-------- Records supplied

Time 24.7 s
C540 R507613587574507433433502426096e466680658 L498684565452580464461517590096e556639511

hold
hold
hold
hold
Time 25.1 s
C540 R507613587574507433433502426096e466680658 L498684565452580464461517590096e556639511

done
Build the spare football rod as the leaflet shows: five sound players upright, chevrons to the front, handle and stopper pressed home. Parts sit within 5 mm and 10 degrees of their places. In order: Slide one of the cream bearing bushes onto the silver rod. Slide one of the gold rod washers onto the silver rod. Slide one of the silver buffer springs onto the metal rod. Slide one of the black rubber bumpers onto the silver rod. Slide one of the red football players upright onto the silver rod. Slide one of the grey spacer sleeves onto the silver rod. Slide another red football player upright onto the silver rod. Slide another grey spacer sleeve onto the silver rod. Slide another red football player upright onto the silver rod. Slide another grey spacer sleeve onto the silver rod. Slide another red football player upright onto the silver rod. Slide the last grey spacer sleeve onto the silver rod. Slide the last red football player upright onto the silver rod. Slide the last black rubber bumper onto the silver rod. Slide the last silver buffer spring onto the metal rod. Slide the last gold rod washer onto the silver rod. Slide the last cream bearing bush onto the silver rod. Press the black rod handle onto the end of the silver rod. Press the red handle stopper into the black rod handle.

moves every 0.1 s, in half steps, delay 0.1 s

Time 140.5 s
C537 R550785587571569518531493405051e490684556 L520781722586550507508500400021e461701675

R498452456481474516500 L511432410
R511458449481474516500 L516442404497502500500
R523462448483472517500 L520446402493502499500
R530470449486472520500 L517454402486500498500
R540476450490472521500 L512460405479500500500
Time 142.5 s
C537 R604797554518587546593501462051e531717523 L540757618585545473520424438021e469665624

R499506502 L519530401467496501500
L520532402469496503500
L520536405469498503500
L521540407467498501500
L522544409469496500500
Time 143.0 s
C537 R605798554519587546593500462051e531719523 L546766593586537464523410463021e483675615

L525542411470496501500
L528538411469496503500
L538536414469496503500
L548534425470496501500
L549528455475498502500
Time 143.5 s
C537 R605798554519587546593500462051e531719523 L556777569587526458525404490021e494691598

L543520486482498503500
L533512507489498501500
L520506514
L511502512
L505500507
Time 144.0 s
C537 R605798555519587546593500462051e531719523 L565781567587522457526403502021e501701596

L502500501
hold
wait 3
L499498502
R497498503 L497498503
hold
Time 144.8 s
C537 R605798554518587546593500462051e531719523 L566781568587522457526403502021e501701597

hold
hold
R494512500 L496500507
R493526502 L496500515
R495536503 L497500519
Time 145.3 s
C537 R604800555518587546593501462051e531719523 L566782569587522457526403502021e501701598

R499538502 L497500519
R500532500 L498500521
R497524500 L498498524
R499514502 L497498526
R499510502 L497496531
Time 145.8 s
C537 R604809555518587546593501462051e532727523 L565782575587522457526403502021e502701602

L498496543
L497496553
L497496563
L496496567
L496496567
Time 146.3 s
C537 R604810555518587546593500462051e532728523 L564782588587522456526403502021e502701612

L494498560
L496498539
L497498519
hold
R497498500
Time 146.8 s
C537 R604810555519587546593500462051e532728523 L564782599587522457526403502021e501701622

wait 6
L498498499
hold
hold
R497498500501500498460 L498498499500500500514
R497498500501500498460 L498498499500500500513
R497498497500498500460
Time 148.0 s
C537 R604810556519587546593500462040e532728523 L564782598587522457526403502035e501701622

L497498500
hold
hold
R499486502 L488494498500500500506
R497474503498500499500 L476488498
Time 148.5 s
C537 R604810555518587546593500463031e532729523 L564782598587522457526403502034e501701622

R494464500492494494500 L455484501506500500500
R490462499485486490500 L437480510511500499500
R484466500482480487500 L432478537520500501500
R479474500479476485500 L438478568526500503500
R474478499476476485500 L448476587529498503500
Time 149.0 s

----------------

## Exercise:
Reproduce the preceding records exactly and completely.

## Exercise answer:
Time 24.7 s
C540 R507613587574507433433502426096e466680658 L498684565452580464461517590096e556639511

hold
hold
hold
hold
Time 25.1 s
C540 R507613587574507433433502426096e466680658 L498684565452580464461517590096e556639511

done
Build the spare football rod as the leaflet shows: five sound players upright, chevrons to the front, handle and stopper pressed home. Parts sit within 5 mm and 10 degrees of their places. In order: Slide one of the cream bearing bushes onto the silver rod. Slide one of the gold rod washers onto the silver rod. Slide one of the silver buffer springs onto the metal rod. Slide one of the black rubber bumpers onto the silver rod. Slide one of the red football players upright onto the silver rod. Slide one of the grey spacer sleeves onto the silver rod. Slide another red football player upright onto the silver rod. Slide another grey spacer sleeve onto the silver rod. Slide another red football player upright onto the silver rod. Slide another grey spacer sleeve onto the silver rod. Slide another red football player upright onto the silver rod. Slide the last grey spacer sleeve onto the silver rod. Slide the last red football player upright onto the silver rod. Slide the last black rubber bumper onto the silver rod. Slide the last silver buffer spring onto the metal rod. Slide the last gold rod washer onto the silver rod. Slide the last cream bearing bush onto the silver rod. Press the black rod handle onto the end of the silver rod. Press the red handle stopper into the black rod handle.

moves every 0.1 s, in half steps, delay 0.1 s

Time 140.5 s
C537 R550785587571569518531493405051e490684556 L520781722586550507508500400021e461701675

R498452456481474516500 L511432410
R511458449481474516500 L516442404497502500500
R523462448483472517500 L520446402493502499500
R530470449486472520500 L517454402486500498500
R540476450490472521500 L512460405479500500500
Time 142.5 s
C537 R604797554518587546593501462051e531717523 L540757618585545473520424438021e469665624

R499506502 L519530401467496501500
L520532402469496503500
L520536405469498503500
L521540407467498501500
L522544409469496500500
Time 143.0 s
C537 R605798554519587546593500462051e531719523 L546766593586537464523410463021e483675615

L525542411470496501500
L528538411469496503500
L538536414469496503500
L548534425470496501500
L549528455475498502500
Time 143.5 s
C537 R605798554519587546593500462051e531719523 L556777569587526458525404490021e494691598

L543520486482498503500
L533512507489498501500
L520506514
L511502512
L505500507
Time 144.0 s
C537 R605798555519587546593500462051e531719523 L565781567587522457526403502021e501701596

L502500501
hold
wait 3
L499498502
R497498503 L497498503
hold
Time 144.8 s
C537 R605798554518587546593500462051e531719523 L566781568587522457526403502021e501701597

hold
hold
R494512500 L496500507
R493526502 L496500515
R495536503 L497500519
Time 145.3 s
C537 R604800555518587546593501462051e531719523 L566782569587522457526403502021e501701598

R499538502 L497500519
R500532500 L498500521
R497524500 L498498524
R499514502 L497498526
R499510502 L497496531
Time 145.8 s
C537 R604809555518587546593501462051e532727523 L565782575587522457526403502021e502701602

L498496543
L497496553
L497496563
L496496567
L496496567
Time 146.3 s
C537 R604810555518587546593500462051e532728523 L564782588587522456526403502021e502701612

L494498560
L496498539
L497498519
hold
R497498500
Time 146.8 s
C537 R604810555519587546593500462051e532728523 L564782599587522457526403502021e501701622

wait 6
L498498499
hold
hold
R497498500501500498460 L498498499500500500514
R497498500501500498460 L498498499500500500513
R497498497500498500460
Time 148.0 s
C537 R604810556519587546593500462040e532728523 L564782598587522457526403502035e501701622

L497498500
hold
hold
R499486502 L488494498500500500506
R497474503498500499500 L476488498
Time 148.5 s
C537 R604810555518587546593500463031e532729523 L564782598587522457526403502034e501701622

R494464500492494494500 L455484501506500500500
R490462499485486490500 L437480510511500499500
R484466500482480487500 L432478537520500501500
R479474500479476485500 L438478568526500503500
R474478499476476485500 L448476587529498503500
Time 149.0 s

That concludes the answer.